The “above mentioned improvements” referred to the right of appellee to move Ms house and also build an equipment shed upon the lands, neither of which was ever done.

In Hall v. Weeks, 214 Ark. 703, 217 S. W. 2d 828, we said:

“The general rule governing liquidated damages is that an agreement in advance of breach will be enforced if the sum named is a reasonable forecast of just compensation for the injury, if the harm is difficult or incapable of accurate estimation. Restatement of Contracts, Chapter 12, § 339.”

See, also, Foran v. Wisconsin & Arkansas Lbr. Co., 156 Ark. 346, 246 S. W. 848; Robbins v. Plant, 174 Ark. 639, 297 S. W. 1027; Westbay v. Terry, 83 Ark. 144, 103 S. W. 160; 25 C.J.S. Damages § 116, p. 702.
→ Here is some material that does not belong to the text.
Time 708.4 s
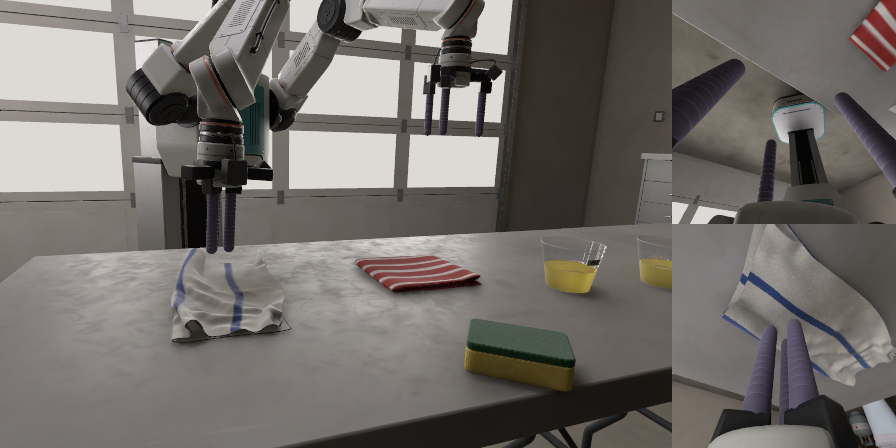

In the case at bar the stipulated damages of $15,000.00 amount to only 7%% of the purchase price in the contract, while in Hall v. Weeks, supra, it amounted to 10%. We do not construe this amount as a penalty, even though it appears that the provision for stipulated damages resulted to some extent from a “race horse contest” as an outgrowth of appellants’ insistence and the appellee’s dubiousness that the rice allotment could be moved from the ‘ ‘ Cracraft” farm to other lands owned by appellants. Instead of a penalty, we find there is a reasonable relation between the amount of the stipulated damages and the agreed purchase price of $200,-000.00. Further, the chancellor found that the value of the rice allotment which could not be transferred had *1026a minimum value of $18,000.00 which, of course, is in excess of the $15,000.00 stipulated damages. We do not consider this amount of stipulated damages as being extravagant or disproportionate to the losses suffered by the appellee in the case at bar. Also, the appellee was equally liable for $15,000.00 stipulated damages for nonperformance on his part.

Therefore, we think the stipulated damages provision in the contract should prevail over any assessment of actual damages. Accordingly, the decree is affirmed on direct appeal and modified and remanded on cross-appeal with directions for entry of a decree disallowing special damages and awarding the stipulated damages.